Data Science:- 2. Data Preprocessing using Scikit Learn

Data preprocessing is a step in the data mining and data analysis process that takes raw data and transforms it into a format that can be understood and analyzed by computers and machine learning.

Raw, real-world data in the form of text, images, video, etc., is messy. Not only may it contain errors and inconsistencies, but it is often incomplete, and doesn’t have a regular, uniform design.

There are a lot of preprocessing methods but we will mainly focus on the following methodologies:

(1) Encoding the Data

(2) Normalization

(3) Standardization

(4) Imputing the Missing Values

(5) Discretization

Dataset Description:

I have used ‘California Housing Prices dataset’. This dataset contains information about longitude, latitude of ocean proximity area, population, number of beds, number of rooms, house price etc…

We will perform all of the preprocessing methods using scikit-learn library famous for ml-dl work loads. I have attached a colab file for your reference. We will try to get insights on each of the above listed methods So, lets dive in.

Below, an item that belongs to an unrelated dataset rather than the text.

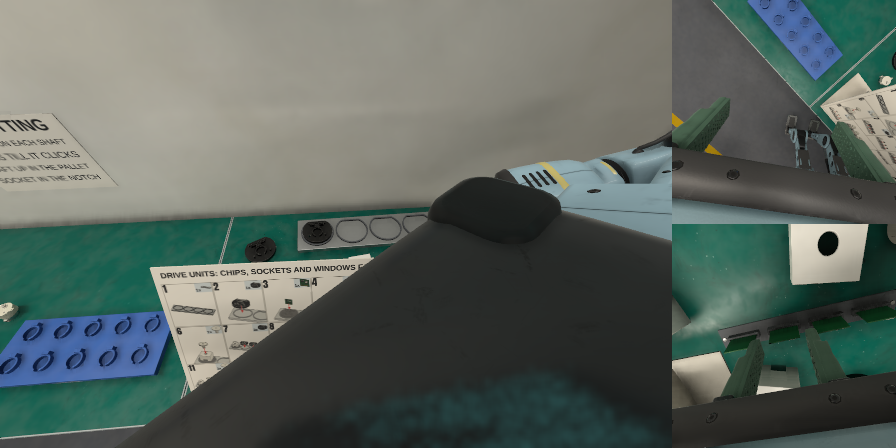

  1. Normalization: Normalization is used to scale the data of an attribute so that it falls in a smaller range, such as -1.0 to 1.0 or 0.0 to 1.0. It is generally useful for classification algorithms. when multiple attributes are there but attributes have values on different scales, this may lead to poor data models while performing data mining operations. So they are normalized to bring all the attributes on the same scale. There are 3 Methods of Data Normalization. 1. Decimal Scaling ,2. Min-Max Normalization and 3. z-Score Normalization(zero-mean Normalization)
  2. Standardization: Standardization is also one type of normalizer that will ensure that transformed data have mean = 0 & standard deviation = 1.Standardization is a useful technique to transform attributes with a Gaussian distribution and differing means and standard deviations to a standard Gaussian distribution with a mean of 0 and a standard deviation of 1.
  3. Imputing Missing values: there might be the case when your data set contains some null values but it may counted as important feature value and it can alter your calculations. skit-learn provides inbuilt function like dropna() which will drop rows with any value as null in any of its column.
  4. Discretization: Discretization is the process of putting values into buckets so that there are a limited number of possible states. The buckets themselves are treated as ordered and discrete values. You can discretize both numeric and string columns.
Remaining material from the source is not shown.